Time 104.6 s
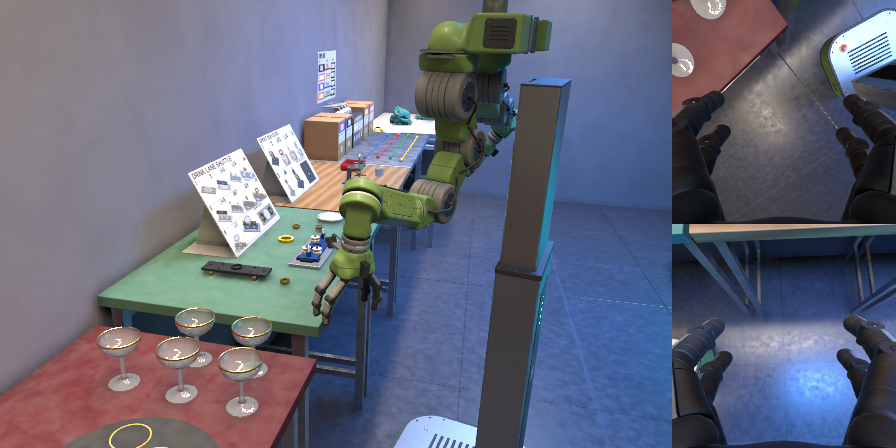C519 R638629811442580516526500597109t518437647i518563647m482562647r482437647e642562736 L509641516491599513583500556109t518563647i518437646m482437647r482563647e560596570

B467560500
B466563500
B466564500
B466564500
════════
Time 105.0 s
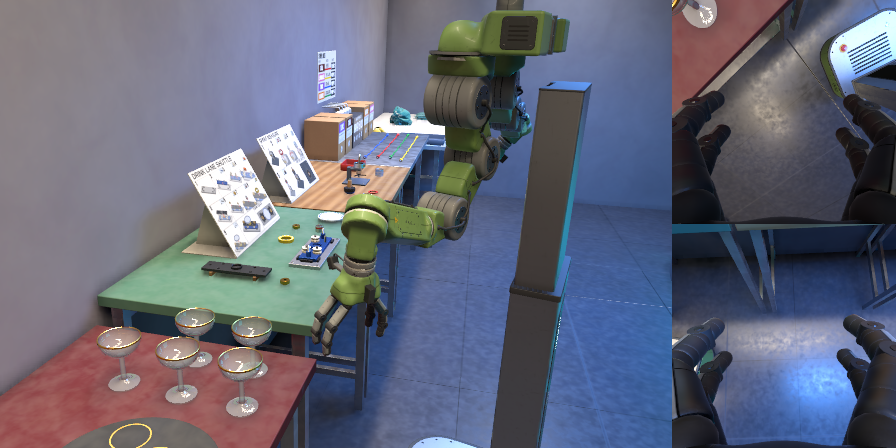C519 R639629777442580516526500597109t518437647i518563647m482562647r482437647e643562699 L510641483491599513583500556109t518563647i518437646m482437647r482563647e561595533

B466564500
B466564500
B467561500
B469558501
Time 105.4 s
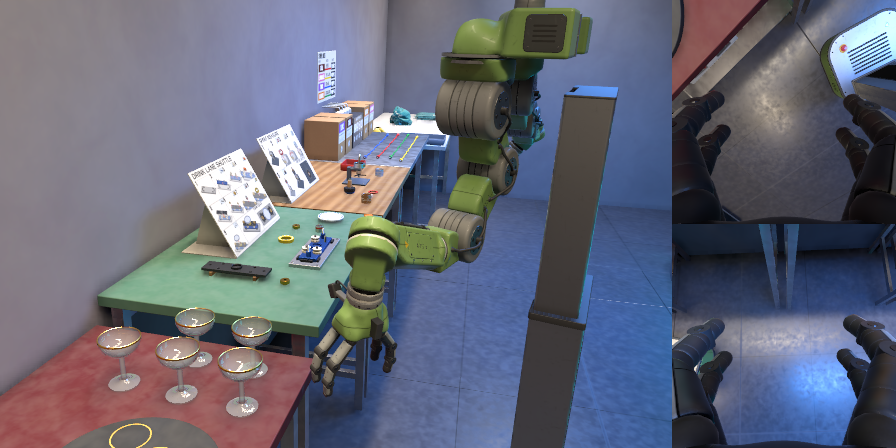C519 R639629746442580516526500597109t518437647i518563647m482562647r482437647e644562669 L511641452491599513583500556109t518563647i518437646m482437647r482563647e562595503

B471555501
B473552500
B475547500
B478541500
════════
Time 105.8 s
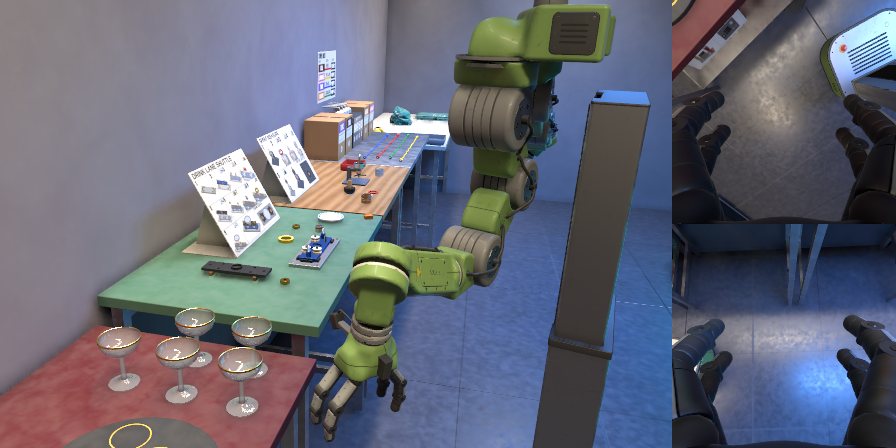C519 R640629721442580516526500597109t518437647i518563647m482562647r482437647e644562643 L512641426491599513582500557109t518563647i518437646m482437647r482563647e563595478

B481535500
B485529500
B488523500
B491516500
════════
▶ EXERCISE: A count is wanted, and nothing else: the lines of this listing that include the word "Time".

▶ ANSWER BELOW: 4